For many decades, the interaction between humans and machines has been restricted to the exchange of visual, auditory and tactile information. A conceptual analysis of the existing human-machine interfaces (HMIs) reveals that the amount of useful information that they can transfer is generally not limited by the capabilities of the human brain or those of the machine processor, but by the interfaces between them, such as the sensor organs that are required to handle visual, auditory and tactile information. This is especially true for people with developmental- and aging-related disabilities, whose sensor organs or musculoskeletal system further limit the functionality of traditional HMIs. To overcome such limitation, several brain-machine interfaces (BMIs), which establish a direct path between the brain and a remote machine, have been proposed in the last decade. For example, electroencephalogram (EEG) signals have been successfully utilized to control machines in a non-invasive way and with high temporal resolution. However, EEG-based BMIs cannot be utilized to read the activity from individual neurons, but only their collective response. Similarly, optogenetics-based BMIs, which rely on the use of light to interact with genetically modified neurons in the brain, can be utilized to more accurately read or control the neuronal activity in the brain. However, existing optical devices used for BMIs are highly invasive and difficult to interface with single neurons.

The objective of the proposed project is to establish the foundations of distributed neuronal activity monitoring with cooperative nano-devices for next-generation nanophotonic brain-machine interfaces. Contributions will be made along the following three main thrusts: Design of optical nano-antennas for efficient detection of visible electromagnetic radiation generated by neuronal activity; Development of a neuronal platform for experimental optogenetics; and System-level design guidelines for nanophotonic BMIs.

With the support of the National Science Foundation (2015-2018, 2017-2020).

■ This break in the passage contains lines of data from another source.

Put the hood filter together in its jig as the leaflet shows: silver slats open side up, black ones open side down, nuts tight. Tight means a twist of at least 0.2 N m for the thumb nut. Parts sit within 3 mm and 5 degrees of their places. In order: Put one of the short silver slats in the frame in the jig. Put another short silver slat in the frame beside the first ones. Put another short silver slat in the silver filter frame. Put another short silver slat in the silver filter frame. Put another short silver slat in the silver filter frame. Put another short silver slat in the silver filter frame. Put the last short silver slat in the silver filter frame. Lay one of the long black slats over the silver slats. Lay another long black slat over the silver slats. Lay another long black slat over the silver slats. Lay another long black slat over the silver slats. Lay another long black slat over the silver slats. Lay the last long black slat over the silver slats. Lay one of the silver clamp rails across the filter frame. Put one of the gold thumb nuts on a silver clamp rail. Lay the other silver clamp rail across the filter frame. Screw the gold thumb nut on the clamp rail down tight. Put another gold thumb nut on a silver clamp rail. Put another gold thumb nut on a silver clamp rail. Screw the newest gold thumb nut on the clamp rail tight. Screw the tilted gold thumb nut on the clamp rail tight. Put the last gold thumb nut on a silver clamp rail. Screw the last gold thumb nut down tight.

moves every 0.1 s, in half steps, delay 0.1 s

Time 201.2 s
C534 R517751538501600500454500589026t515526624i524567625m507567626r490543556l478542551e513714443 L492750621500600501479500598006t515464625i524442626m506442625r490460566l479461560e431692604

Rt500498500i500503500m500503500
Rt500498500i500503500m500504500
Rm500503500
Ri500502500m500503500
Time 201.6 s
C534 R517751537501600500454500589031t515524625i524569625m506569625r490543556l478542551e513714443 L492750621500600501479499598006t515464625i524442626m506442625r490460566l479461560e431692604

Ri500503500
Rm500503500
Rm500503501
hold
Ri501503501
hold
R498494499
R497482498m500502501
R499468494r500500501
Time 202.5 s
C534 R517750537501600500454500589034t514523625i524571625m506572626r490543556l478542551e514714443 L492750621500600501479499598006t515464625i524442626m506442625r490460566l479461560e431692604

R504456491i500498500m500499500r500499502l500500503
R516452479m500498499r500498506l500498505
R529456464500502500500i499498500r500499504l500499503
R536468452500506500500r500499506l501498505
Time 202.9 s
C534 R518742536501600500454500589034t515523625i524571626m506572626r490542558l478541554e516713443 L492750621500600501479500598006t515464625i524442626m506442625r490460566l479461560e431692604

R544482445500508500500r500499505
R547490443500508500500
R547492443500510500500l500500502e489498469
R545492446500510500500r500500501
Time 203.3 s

Providing Wireless Connectivity To Wearable Medical Devices

Major advancements in the field of electronics, photonics, and wireless communication have enabled the development of compact wearable devices with applications in diverse fields such as sport/fitness, wellness, security and healthcare. Beyond simple applications, such as counting steps, keeping track of calories, and measuring the heart beat, medical wearable devices have much more advanced capabilities, which range from wound healing to cancer early detection and monitoring. Independently of the specific application, on-body wearable devices act as an interface between intra-body information sources (e.g., nanosensors, biological processes) and a user's personal device (e.g., cellphone, tablet). On its turn, such device collects the data, performs data / signal processing, and, in some cases, send the information over the Internet to a remote server, ensuring the user's privacy and confidentiality.

The objective of the proposed project is to create an ecosystem (hardware + software) able to provide wireless connectivity to wearable medical devices and, thus, interface the nano and macro scales for advanced healthcare applications. Contributions will be made in terms of nano-to-macro interface hardware design; development of medical-grade communication mechanisms for bio-data collection and sharing, including firmware development for wearable devices; and software/hardware integration.

With the support of the Empire State Development, Buffalo Institute for Genomics (BIG) and Data Analytics, and Garwood Medical Devices, Inc. (2016-2020).